Halaman:Puisi Afrizal Malna; Kajian Semiotika.pdf/38

Dari Wikisumber bahasa Indonesia, perpustakaan bebas
Halaman ini tervalidasi

Dengan pilihan diksinya yang cenderung dadais, Aveling mengatakan bahwa Malna tetaplah seorang simbolis, tatapi menempuh estetika jalur lain "dengan memilih imaji kota, bukan lanskap pedesaan di malam hari, sungai, dan pohon." Kritikus tersebut juga menganggap bahwa nuansa puitik dan gaya Malna terbentuk dari temanya yang tidak jauh di seputar "pelukisan dunia modern dan kehidupan urban pada pertunjukan objek material dari lingkungan tersebut" (Aveling, 2003: 193).
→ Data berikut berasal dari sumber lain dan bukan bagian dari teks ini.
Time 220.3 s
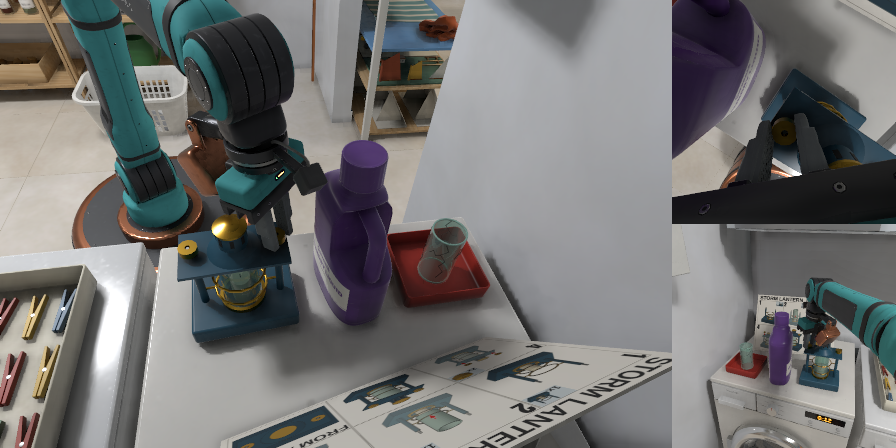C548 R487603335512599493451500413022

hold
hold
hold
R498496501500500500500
Pada akhirnya, puisi dada ala Malna tidak selalu menyuarakan ketiadaan makna. Sebab, ada motif dan mitos lain yang ingin disampaikannya sebagai sebuah karya seni. Seperti telah dikemukakan, pertama, Malna dengan gamblang mengemukakan pandangannya mengenai medan bahasa yang diletakkan dalam metafor 'ruang dalam dan ruang luar rumah bahasa'. Kedua, ia memang menganut semacam ketidakpercayaan pada bahasa sebagai alat komunikasi. Hal itu sejalan dengan pandangan bahwa bahasa merupakan tempat atau lokus dijalankannya kekuasaan dan karena itu bahasa tidak netral. Ketiga, kata merupaka unit terkecil permainan semiotika dalam puisinya. Dengan itu pula ia menciptakan pembenaran bagi penjelajahan estetikanya (Malna 1999, 2002). Dan terakhir, sebagai permainan yang tidak pasti dalam bahasa puisinya, puisinya menjadi teks yang terbuka, yang terus hidup di benak pembaca dan dengan demikian akan menciptakan teks yang lain lagi.